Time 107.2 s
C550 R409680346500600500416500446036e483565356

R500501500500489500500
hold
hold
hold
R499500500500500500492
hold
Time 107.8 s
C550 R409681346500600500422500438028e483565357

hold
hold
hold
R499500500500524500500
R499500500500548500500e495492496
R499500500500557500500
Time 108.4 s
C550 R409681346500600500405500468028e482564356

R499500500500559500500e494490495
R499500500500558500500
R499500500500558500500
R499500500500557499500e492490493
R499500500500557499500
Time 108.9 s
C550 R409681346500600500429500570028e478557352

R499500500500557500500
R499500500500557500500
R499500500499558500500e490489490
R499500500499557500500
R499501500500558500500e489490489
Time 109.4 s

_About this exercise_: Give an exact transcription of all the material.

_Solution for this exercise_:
Time 107.2 s
C550 R409680346500600500416500446036e483565356

R500501500500489500500
hold
hold
hold
R499500500500500500492
hold
Time 107.8 s
C550 R409681346500600500422500438028e483565357

hold
hold
hold
R499500500500524500500
R499500500500548500500e495492496
R499500500500557500500
Time 108.4 s
C550 R409681346500600500405500468028e482564356

R499500500500559500500e494490495
R499500500500558500500
R499500500500558500500
R499500500500557499500e492490493
R499500500500557499500
Time 108.9 s
C550 R409681346500600500429500570028e478557352

R499500500500557500500
R499500500500557500500
R499500500499558500500e490489490
R499500500499557500500
R499501500500558500500e489490489
Time 109.4 s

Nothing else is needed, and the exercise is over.